Does anyone have any Christmas movie recommendations and also I'm wondering if you had a top 5 or top 10 Christmas movie list?

This year I've had a bizarre fascination with bad Christmas movies, but I LOVE Christmas movies, especially ones done well.  These are necessarily my 10 Favourite (Home Alone could be in here, for instance, and I left off the various Shane Black action flicks set at Christmas that aren't really about Christmas (Lethal Weapon and Long Kiss Goodnight), but here's 10 worth watching.

 

10. Krampus: It's stupid, it's silly, it's a nice change of pace of the usual holiday fare.  It's a holiday horror flick with Krampus coming after a family who has forgotten the holiday spirit.  The little demon-things are actually quite terrifying and there's lots of fun actors involved (Adam Scott, David Koechner, Toni Collette)

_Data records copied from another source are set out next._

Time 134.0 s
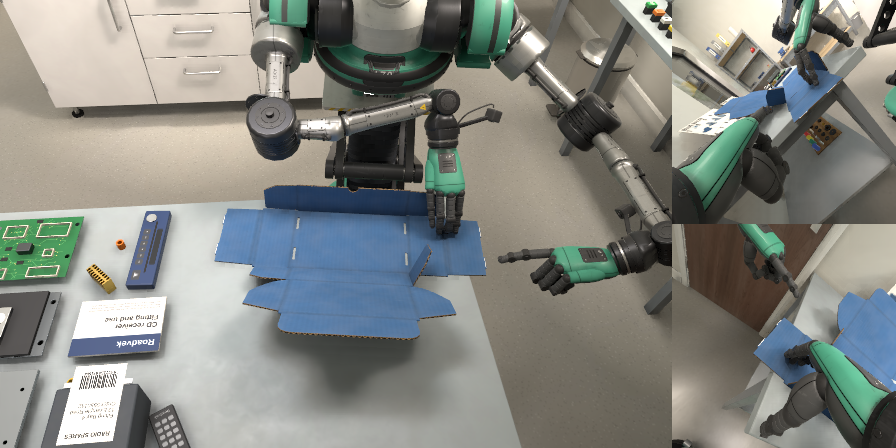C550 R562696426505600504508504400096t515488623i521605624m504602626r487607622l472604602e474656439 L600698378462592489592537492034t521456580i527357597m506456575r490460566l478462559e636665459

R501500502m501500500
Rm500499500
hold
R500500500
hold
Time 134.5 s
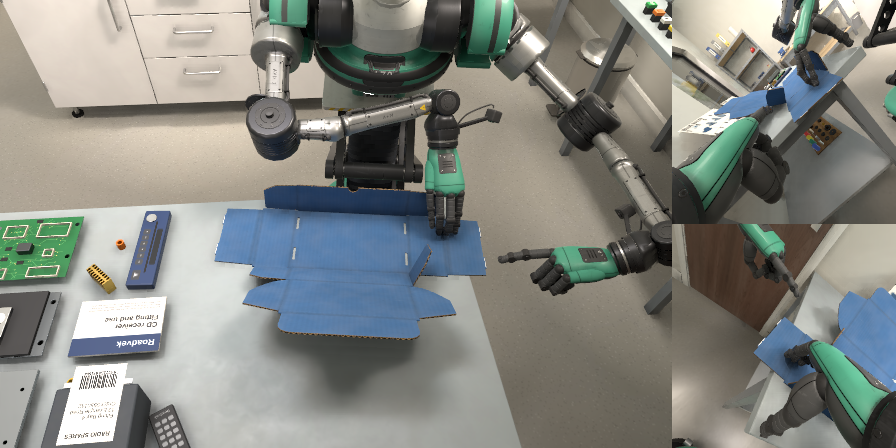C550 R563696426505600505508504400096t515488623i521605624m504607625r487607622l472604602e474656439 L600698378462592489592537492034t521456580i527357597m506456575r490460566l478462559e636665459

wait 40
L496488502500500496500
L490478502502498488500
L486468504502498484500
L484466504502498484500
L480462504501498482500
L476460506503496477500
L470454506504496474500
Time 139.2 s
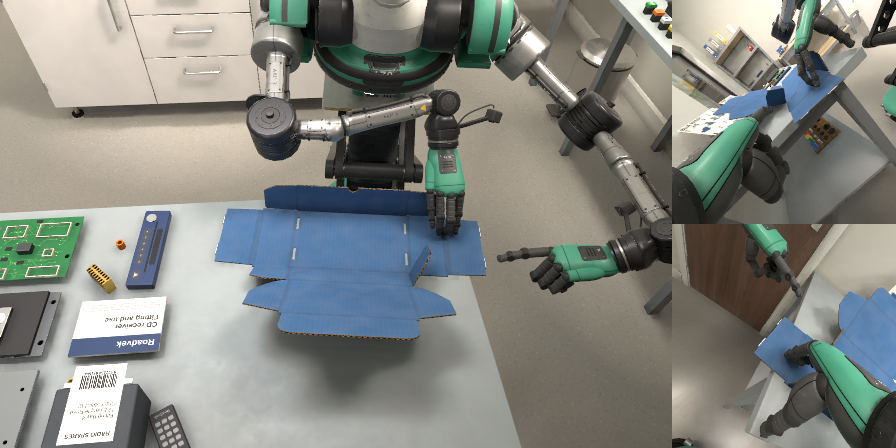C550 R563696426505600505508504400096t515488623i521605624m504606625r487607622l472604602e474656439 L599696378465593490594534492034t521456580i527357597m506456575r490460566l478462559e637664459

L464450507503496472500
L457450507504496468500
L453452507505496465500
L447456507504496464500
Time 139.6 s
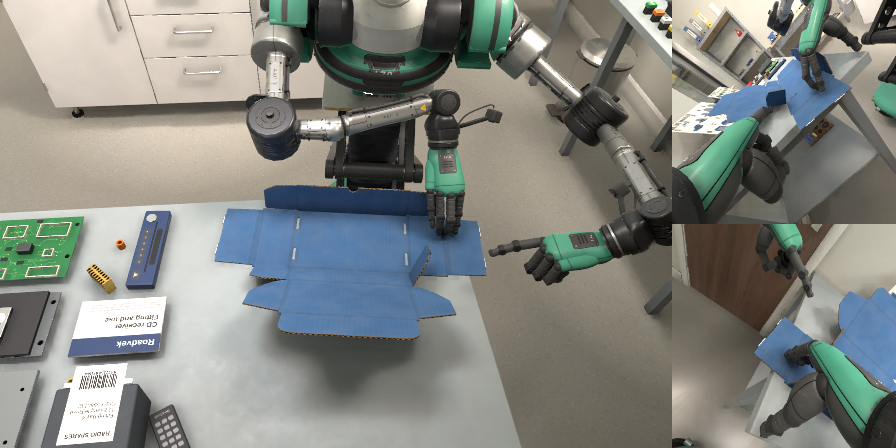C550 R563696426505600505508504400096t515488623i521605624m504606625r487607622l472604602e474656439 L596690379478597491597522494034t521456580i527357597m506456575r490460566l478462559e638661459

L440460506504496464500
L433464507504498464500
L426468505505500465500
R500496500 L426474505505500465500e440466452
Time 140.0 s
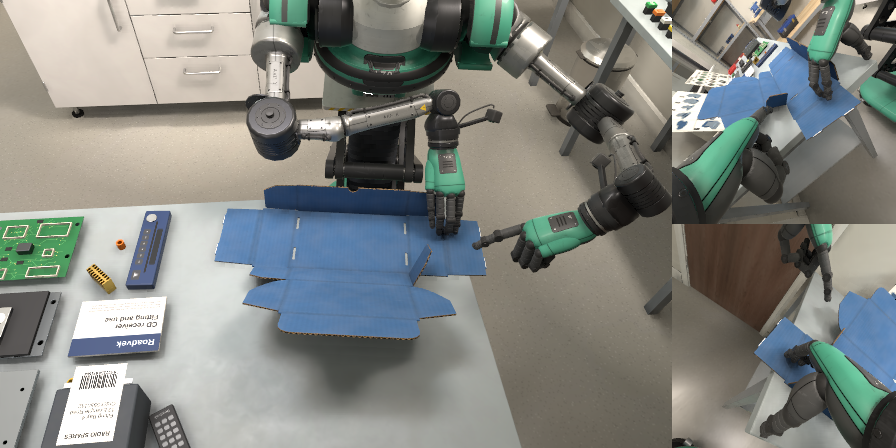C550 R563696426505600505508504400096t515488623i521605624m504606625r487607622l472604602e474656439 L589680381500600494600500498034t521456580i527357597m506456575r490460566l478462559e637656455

09. Merry Friggin' Christmas: It's not a world-beater, but I'd say it's one of the better Christmas films of the last few years.  Joel McHale plays a dad traumatized by his dad's treatment as a child, forced to spend Christmas with him again now with his whole family.  It was one of Robin Williams' last roles and was re-cut after his death (Presumably to add more of him), but there's lots of quality supporting cast (Lauren Graham, Candice Bergen, Clark Duke, Tim Heidecker, Wendy McLendon-Covey) who aren't give a ton to do but prop it up here and there.  The title is totally wrong in that it conveys a snark and cynicism about the holidays that isn't really present in the film.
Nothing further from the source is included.